In her book, I Wanna Take Me a Picture: Teaching Photography and Writing to Children, Ewald introduces what she as termed LTP; Literacy Through Photography.  

Ewald goes through her experiences and her recommended processes in a way that would be very helpful to a teacher and or photographer hoping to work with children or anyone else in a similar way.  She breaks down photography usage beneficial for benefits in its patrons such as language adaptation, cultural understanding, multicultural exploration, or simply taking children's writing to the next level.

This book is somewhat different than her past publications as its purpose is to actually explain the process Ewald goes through in her work (Katzew 2003).

Wendy acclaims that visuals are a child's first language and means of expression (2002:7) and that children's pictures are their voices (2002:10).

Children are searching for ways to understand life around them, to process it, and then to learn to manipulate it.  Photography allows them this expression.

Although Ewald warns that teaching photography to children must be done responsibly and with technical and conceptual tools.  Any image that a child takes is not necessarily golden, and free expression in photography alone is not enough to make a change (2002:163-4).

My own thoughts: Ewald's program has many good merits that should not be easily dismissed.  She is excellent at engaging those that become part of her program, and she brings to the surface deep and critical thinking as well as passion.

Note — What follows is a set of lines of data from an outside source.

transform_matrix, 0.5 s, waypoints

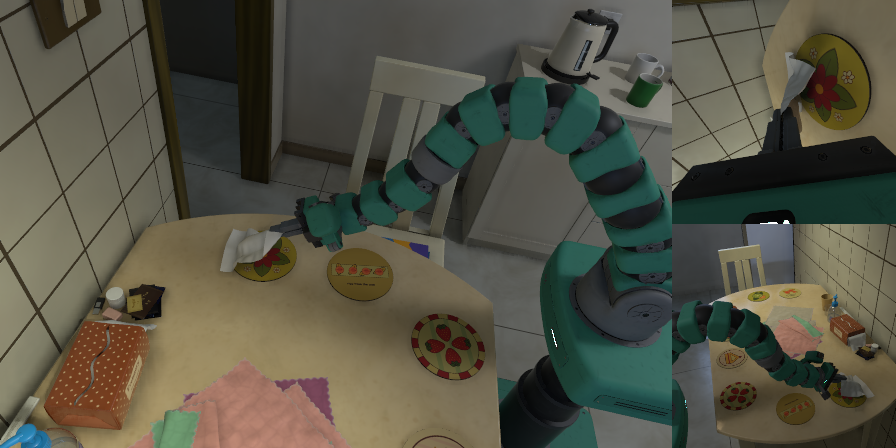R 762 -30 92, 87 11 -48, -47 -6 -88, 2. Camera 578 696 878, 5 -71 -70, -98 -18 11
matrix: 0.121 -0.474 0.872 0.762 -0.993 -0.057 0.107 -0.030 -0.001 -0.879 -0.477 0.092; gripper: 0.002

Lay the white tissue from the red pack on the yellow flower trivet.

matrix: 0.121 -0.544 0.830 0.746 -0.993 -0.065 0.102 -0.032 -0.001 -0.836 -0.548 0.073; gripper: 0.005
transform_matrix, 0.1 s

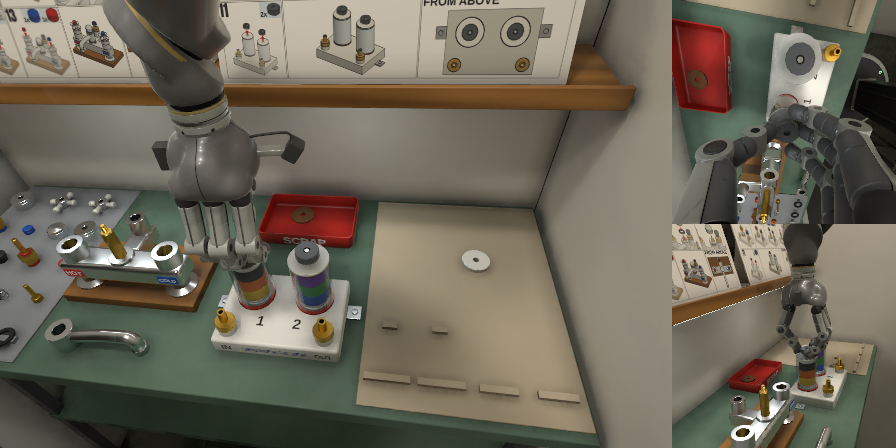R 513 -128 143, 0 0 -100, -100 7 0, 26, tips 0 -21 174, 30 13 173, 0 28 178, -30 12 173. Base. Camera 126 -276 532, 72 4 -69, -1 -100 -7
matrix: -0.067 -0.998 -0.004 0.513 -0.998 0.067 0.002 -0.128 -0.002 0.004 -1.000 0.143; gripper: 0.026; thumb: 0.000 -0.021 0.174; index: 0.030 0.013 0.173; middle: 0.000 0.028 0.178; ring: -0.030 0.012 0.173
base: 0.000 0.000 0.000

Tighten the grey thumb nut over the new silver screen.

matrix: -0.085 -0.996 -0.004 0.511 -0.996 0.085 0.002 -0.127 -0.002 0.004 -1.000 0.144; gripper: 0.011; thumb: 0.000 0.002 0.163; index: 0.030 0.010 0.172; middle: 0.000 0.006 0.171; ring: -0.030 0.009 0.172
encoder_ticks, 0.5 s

She definitely gives a 'voice' to her participants.  However, although Ewald promotes her book as using photography to deepen multicultural understanding and cross boundaries created by race/color/socioeconomic status I feel her book and the projects she and the children produce seem to promote stereotypes, not discourage them.  In poverty areas they illustrate poverty.  In areas separated by color she focuses ON color and their differences.  She encourages them to photograph their dreams - keeping the term limited to the fantasies one has when they are sleeping or daydreaming. I wonder about breaking out of the box their in - about illustrating their dreams for something real, for change, for a future? Or something different, how they are valued, how they are more than their labels.  Some of this does emerge, but it seems to be secondhand.  All in all, I do appreciate her work and how it has evolved over time.   



EWALD, Wendy. 2016. 'Wendy Ewald Photographer.' [online] Available at: http://wendyewald.com/about/ [accessed October 2019].

EWALD, Wendy. 2002. I Wanna Take Me a Picture: Teaching Photography and Writing to Children. Beacon Press: Boston.